ジュレが魔王城の掃除の仕事を始めてから半年経ちました。



最初のうちはジュレのことを見下したり、小馬鹿にしていた者たちの中にも、

ジュレのことを一目置いたり、その真面目さを見習おうと鍛錬に精を出す者も現れ始めました。



「薄汚いと思っていた魔王城もきれいだとなにやら働き甲斐がありますなあ!」


「私もあの少年を見習って空き時間には武術の訓練を始めたぞ」






「「ジュレは今日も掃除をしているか」」


「すグに音を上げルと思っておりましたガ、なかなかやりますナ」


「「ふむ…場内の空気も少し変わっきたようだ」」


「よイことです」


「「おい、あいつに言伝を頼めるか」」


「はイ。何でしょうカ…?」






「ジュレ、ちょっといイ?」


「はい」


「魔王様からの言伝…。一週間の休暇を取らせるって。久しぶりに里帰りでもしてみたラ?」


「いいんでしょうか…」


「魔王様かラの”命令”だかラ。ちゃんと休暇を取らないと辞めさせられちゃうかモ?」


「あばばば…それは困ります」


「冗談冗談。ともかく、ゆっくリしてくるトいいヨ」


「わかりました。お休みを頂きます」








「えっと、こんなもんかな…」





カバンの中に荷物を詰め、出発の準備ができました。





「そうだ、ミミ美には一応声を掛けていこう」






@宝物庫。





「ミミ美、魔王さんから休暇を頂いたから、実家に帰ってくる」





パカッ。




「もう帰ってこないの…?」


「大丈夫。一週間で帰ってくるよ」


「わたしその間退屈………ジュレのふるさと、わたしも行ってみたい…」


「だってミミ美結構重たいし荷物になr...」


「前にも言ったけど、女の子に体重のこと言ったらダメ。次に言うと噛みついちゃうかも…」


「わ、わかった!一緒に行こう!一緒にノルンに帰ろう!」


「ふふ…同伴帰郷…。同伴帰郷…同伴…同伴………」


「??」





まだまだお子さまジュレ。





ともあれ、ミミ美を背負って出発です。





「まずロンドフィーネまで下りて、そこから山を下って馬車を乗り継いで10日くらいかな…」


「里帰り、大変だね」


「ここに来るときは瞬間移動で連れてきてもらったから…実質初めての旅かも」


「冒険だね。楽しみ…」





首飾りに念じてロンドフィーネまで移動します。

今日のロンドフィーネでは街の人々と魔物の軍勢との小競り合いが発生しているようです。

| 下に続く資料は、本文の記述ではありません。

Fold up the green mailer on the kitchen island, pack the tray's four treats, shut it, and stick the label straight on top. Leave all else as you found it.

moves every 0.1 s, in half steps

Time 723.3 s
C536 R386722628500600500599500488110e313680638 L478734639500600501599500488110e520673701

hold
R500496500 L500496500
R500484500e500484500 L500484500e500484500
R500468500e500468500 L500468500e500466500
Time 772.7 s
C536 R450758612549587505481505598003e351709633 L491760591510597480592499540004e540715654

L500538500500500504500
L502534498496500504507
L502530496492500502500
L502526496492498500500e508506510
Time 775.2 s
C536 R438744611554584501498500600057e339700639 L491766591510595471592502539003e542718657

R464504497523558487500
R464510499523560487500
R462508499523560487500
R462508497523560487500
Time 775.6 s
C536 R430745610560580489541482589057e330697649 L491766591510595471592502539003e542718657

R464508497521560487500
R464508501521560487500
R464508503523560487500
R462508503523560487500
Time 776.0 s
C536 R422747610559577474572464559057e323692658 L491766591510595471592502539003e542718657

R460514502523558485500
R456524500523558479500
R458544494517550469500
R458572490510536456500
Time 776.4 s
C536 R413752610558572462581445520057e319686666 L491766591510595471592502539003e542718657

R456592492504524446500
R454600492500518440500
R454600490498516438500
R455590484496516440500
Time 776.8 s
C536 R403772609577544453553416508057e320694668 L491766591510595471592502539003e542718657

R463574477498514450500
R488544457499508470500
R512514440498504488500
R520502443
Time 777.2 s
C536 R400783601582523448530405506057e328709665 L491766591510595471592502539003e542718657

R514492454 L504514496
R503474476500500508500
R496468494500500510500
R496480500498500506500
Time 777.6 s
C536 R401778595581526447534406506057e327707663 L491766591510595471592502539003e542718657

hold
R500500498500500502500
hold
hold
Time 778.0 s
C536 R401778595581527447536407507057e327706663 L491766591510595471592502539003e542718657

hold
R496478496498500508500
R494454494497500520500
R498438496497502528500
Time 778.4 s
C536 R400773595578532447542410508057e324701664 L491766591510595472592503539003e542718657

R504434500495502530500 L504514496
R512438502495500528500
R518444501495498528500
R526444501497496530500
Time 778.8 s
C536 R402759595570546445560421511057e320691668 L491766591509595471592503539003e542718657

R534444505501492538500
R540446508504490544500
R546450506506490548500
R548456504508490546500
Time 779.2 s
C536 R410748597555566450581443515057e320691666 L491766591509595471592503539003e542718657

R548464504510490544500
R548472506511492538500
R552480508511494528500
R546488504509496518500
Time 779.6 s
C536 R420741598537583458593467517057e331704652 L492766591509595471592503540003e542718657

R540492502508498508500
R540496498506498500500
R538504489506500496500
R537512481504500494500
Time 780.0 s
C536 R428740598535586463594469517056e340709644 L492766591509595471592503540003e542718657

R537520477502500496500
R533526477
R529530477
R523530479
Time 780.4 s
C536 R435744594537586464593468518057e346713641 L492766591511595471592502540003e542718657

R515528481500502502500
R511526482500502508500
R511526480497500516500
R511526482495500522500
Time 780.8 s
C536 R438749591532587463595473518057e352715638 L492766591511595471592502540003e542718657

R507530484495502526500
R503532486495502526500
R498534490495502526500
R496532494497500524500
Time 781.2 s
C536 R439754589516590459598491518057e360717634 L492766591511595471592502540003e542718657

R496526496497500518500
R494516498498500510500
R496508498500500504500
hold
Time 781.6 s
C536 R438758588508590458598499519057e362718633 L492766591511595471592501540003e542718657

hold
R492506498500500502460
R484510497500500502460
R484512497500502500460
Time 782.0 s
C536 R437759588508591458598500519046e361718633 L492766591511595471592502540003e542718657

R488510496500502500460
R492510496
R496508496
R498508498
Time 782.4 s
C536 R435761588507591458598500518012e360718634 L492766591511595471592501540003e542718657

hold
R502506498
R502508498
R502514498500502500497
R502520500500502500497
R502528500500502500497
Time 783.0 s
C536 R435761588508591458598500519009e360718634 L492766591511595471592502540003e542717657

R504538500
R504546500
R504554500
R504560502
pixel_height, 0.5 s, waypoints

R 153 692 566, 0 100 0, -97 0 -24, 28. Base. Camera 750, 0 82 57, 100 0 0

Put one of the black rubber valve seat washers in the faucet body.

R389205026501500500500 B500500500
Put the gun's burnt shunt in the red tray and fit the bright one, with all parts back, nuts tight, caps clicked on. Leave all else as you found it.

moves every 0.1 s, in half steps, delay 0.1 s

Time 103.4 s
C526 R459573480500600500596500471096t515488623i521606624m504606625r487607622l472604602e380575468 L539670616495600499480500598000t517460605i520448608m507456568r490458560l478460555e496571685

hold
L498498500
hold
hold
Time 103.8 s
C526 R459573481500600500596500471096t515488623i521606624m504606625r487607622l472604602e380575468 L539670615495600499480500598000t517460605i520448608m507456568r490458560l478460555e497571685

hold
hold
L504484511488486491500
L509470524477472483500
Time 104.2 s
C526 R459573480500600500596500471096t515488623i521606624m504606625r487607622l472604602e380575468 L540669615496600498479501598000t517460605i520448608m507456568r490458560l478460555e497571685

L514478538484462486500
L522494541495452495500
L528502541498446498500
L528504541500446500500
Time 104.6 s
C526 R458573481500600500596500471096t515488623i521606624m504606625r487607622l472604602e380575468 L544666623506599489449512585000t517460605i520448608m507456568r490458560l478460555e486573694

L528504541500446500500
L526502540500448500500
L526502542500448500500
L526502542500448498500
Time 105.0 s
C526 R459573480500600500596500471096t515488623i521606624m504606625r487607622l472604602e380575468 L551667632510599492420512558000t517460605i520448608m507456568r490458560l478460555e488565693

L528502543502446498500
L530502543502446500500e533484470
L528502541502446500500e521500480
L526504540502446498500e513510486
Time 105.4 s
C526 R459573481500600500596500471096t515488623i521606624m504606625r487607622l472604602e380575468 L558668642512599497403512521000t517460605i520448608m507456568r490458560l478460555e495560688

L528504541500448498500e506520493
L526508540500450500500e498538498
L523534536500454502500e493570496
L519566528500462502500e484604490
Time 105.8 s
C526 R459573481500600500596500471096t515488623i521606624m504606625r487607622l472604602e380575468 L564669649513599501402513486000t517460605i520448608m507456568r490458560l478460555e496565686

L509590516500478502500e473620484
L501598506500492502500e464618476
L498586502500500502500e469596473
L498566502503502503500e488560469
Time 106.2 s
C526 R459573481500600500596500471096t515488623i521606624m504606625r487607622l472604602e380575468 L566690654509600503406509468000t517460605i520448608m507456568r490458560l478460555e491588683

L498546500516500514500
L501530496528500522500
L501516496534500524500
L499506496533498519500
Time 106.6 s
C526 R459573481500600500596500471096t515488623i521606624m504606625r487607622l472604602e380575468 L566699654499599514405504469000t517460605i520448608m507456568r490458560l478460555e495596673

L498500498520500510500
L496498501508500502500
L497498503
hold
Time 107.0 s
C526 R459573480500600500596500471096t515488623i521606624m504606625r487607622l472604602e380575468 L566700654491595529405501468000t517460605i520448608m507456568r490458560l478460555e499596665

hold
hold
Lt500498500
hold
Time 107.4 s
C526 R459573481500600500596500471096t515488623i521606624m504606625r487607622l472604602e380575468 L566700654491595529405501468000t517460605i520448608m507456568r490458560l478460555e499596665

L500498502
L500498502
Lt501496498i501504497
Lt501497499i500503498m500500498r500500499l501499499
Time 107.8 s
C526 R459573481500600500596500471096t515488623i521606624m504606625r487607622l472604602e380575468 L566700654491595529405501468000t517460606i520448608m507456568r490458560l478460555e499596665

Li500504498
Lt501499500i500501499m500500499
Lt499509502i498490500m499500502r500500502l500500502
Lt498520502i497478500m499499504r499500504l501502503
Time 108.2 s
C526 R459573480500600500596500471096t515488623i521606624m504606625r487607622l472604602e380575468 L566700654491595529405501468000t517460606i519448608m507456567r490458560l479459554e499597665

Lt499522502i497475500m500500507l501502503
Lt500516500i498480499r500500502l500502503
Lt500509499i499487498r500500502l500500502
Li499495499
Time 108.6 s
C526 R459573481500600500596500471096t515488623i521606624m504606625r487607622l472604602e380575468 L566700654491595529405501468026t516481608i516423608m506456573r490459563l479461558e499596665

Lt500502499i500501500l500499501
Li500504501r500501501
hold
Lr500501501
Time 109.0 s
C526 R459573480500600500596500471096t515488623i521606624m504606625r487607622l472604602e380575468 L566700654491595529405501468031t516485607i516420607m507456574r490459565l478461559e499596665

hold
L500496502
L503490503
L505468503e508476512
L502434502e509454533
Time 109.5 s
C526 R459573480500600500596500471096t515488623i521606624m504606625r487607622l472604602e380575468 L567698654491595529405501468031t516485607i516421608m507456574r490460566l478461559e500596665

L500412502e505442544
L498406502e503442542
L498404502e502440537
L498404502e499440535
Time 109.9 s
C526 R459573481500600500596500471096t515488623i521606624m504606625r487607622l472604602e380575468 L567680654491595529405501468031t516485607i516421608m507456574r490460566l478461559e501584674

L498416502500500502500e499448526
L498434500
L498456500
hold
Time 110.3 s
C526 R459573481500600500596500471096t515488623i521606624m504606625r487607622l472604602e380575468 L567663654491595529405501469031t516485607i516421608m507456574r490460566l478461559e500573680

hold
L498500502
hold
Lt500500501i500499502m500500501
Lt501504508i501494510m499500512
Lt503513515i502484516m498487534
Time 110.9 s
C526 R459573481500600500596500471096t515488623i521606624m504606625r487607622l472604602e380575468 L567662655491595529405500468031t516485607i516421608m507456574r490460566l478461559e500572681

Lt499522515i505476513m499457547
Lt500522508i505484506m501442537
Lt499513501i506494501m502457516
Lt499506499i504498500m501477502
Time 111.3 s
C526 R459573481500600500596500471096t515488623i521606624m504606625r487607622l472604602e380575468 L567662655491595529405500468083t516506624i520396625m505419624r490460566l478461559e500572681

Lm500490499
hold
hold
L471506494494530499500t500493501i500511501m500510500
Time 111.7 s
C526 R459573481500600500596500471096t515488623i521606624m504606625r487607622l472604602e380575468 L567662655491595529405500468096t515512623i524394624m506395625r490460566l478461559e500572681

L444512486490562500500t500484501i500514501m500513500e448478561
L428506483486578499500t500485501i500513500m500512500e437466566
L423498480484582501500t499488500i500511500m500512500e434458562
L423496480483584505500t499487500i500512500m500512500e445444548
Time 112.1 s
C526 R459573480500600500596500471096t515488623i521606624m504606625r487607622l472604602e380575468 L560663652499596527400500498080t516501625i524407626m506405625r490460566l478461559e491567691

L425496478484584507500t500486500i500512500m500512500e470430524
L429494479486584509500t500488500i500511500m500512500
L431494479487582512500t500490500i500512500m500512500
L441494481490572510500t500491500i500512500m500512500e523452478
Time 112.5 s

剣と剣が激しくぶつかる金属音、魔法の爆発やドラゴンの吐く炎がすさまじい上昇気流を発生させ、

灼熱のつむじ風が草木を焼き払っていきます。





「ロンドフィーネは今日も平和だなあ」(完全に感覚がマヒ)





標高4000mを超える高山を丸一日掛けてふもとの村まで降り、馬車を乗り継ぎます。

積雪がある、鉛空で急峻な険しい風景からだんだんと青空に雲が浮かぶ景色に変わっていき、

花が咲き蝶やトンボが舞うのが目に入るようになっています。

はじめのうちは言葉少なだったミミ美も軽く鼻歌を歌っています。

川の上流の大きい岩の風景からだんだんと小さい岩の風景に変わっていき、

途中、いくつかの街で宿を取り、そして…。




「着いた…!ここがボクの故郷、ノレント国の村、ノルンだよ」


「のんびりした、いいところだね」




そして、ジュレは久しぶりの家族との再会へ向かう――。



(続く!)


↓後編はこんなかんじです↓


『ジュレとミミ美、久しぶりの里帰り。のんびり過ごすはずが、まさかの祠が――!?』

(↑AIがそう書いとけと言っておりました)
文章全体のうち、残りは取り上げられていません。